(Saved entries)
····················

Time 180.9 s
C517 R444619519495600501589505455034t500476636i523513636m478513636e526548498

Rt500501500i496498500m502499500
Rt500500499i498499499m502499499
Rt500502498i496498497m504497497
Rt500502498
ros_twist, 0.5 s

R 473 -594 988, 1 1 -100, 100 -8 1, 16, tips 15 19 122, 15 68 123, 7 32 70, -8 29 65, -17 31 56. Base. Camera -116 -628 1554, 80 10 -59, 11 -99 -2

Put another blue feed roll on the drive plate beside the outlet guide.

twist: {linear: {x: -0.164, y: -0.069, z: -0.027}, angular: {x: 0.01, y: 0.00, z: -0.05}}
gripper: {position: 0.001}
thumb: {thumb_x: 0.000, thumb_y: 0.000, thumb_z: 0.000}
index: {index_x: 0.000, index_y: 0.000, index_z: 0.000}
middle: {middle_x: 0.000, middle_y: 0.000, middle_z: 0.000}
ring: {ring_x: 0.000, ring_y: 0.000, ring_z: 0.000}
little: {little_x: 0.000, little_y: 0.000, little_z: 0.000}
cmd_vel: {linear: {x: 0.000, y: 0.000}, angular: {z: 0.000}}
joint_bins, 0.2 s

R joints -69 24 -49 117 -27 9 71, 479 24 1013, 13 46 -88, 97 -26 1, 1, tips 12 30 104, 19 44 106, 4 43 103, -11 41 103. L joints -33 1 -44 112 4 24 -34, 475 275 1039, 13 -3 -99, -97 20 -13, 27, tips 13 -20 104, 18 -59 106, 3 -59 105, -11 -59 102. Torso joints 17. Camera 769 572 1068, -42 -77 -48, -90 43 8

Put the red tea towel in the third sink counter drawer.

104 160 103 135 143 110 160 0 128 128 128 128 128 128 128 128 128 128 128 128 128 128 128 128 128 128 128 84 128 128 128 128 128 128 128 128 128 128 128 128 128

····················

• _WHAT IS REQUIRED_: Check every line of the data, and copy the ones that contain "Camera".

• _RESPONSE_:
R 473 -594 988, 1 1 -100, 100 -8 1, 16, tips 15 19 122, 15 68 123, 7 32 70, -8 29 65, -17 31 56. Base. Camera -116 -628 1554, 80 10 -59, 11 -99 -2
R joints -69 24 -49 117 -27 9 71, 479 24 1013, 13 46 -88, 97 -26 1, 1, tips 12 30 104, 19 44 106, 4 43 103, -11 41 103. L joints -33 1 -44 112 4 24 -34, 475 275 1039, 13 -3 -99, -97 20 -13, 27, tips 13 -20 104, 18 -59 106, 3 -59 105, -11 -59 102. Torso joints 17. Camera 769 572 1068, -42 -77 -48, -90 43 8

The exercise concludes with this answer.